А дамы как одеваются! Разве у нас носили такие лепешки на голове? Да у нас бы с такой лепешкой прямо постыдились бы на люди выйти. У нас модно одевались, шикарно. А здесь о моде понятия не имеют.
Скучно у них. Ужасно скучно. Метро да синема. Стали бы у нас в Таганроге так по метро мотаться? Несколько сот тысяч ежедневно по парижским метро проезжает. И вы станете меня уверять, что все они по делу ездят? Ну, это, знаете, как говорится, ври, да не завирайся. Триста тысяч человек в день, и все по делу! Где же эти их дела-то? В чем они себя показывают? В торговле? В торговле, извините меня, застой. В работах тоже, извините меня, застой. Так где же, спрашивается, дела, по которым триста тысяч человек день и ночь, вылупя глаза, по метро носятся? Удивляюсь, благоговею, но не верю.

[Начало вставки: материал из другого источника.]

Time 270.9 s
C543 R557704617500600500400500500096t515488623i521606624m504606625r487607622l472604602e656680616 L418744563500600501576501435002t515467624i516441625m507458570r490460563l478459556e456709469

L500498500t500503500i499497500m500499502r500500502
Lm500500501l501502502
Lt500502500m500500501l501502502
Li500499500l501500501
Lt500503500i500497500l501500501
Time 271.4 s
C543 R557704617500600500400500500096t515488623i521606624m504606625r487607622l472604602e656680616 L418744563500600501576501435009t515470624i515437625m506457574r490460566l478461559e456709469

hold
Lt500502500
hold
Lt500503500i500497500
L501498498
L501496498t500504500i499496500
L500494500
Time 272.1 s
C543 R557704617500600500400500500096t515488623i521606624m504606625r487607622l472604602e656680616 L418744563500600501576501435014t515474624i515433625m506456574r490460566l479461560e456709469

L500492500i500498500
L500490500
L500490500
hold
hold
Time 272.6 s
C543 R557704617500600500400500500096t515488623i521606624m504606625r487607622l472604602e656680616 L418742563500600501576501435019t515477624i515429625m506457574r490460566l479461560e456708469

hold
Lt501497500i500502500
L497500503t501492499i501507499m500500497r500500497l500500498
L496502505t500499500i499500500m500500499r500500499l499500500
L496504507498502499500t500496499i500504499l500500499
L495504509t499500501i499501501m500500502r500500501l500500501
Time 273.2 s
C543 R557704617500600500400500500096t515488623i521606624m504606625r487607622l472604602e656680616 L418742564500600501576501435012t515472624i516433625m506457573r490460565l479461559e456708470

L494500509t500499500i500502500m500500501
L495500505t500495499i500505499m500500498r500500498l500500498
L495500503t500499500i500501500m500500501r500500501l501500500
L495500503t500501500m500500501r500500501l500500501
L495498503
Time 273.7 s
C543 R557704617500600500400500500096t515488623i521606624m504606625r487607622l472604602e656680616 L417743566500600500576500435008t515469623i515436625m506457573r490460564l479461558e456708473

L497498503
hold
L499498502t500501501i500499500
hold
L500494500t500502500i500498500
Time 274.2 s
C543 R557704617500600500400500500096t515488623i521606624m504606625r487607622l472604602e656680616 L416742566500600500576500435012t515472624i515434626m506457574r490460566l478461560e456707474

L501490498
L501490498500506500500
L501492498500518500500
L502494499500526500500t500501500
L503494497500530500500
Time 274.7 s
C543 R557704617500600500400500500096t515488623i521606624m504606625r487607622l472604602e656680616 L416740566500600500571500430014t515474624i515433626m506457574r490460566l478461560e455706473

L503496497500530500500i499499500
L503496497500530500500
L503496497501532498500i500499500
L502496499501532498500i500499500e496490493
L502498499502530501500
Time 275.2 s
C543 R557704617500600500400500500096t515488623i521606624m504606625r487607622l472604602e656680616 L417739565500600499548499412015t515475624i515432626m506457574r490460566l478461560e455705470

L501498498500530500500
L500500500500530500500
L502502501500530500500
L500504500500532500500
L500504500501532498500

На чужбине, конечно, тяжело и многого не понимаешь. Особливо человеку одинокому. Днем, конечно, работаешь, а по вечерам прямо дичаешь. Иногда подойдешь вечером к умывальнику, посмотришь на себя в зеркальце и сам себе скажешь:
"Вурюгин, Вурюгин! Ты ли это богатырь и красавец? Ты ли это торговый дом? И ты ли это шесть лошадей, и ты ли это две коровы? Одинокая твоя жизнь, и усох ты, как цветок без корня".
И вот должен я вам сказать, что решил я как-то влюбиться. Как говорится – решено и подписано. И жила у нас на лестнице в нашем отеле "Трезор" молоденькая барынька, очень милая и даже, между нами говоря, хорошенькая. Вдова. И мальчик у нее был пятилетний, славненький. Очень славненький был мальчик.
Дамочка ничего себе, немножко зарабатывала шитьем, так что не очень жаловалась. А то знаете – наши беженки – пригласишь ее чайку попить, а она тебе, как худой бухгалтер, все только считает да пересчитывает: "Ах, там не заплатили пятьдесят, а тут недоплатили шестьдесят, а комната двести в месяц, а на метро три франка в день". Считают да вычитают – тоска берет. С дамой интересно, чтобы она про тебя что-нибудь красивое говорила, а не про свои счеты. Ну, а эта дамочка была особенная. Все что-то напевает, хотя при этом не легкомысленная, а, как говорится, с запросами, с подходом к жизни. Увидела, что у меня на пальто пуговица на нитке висит, и тотчас, ни слова не говоря, приносит иголку и пришивает.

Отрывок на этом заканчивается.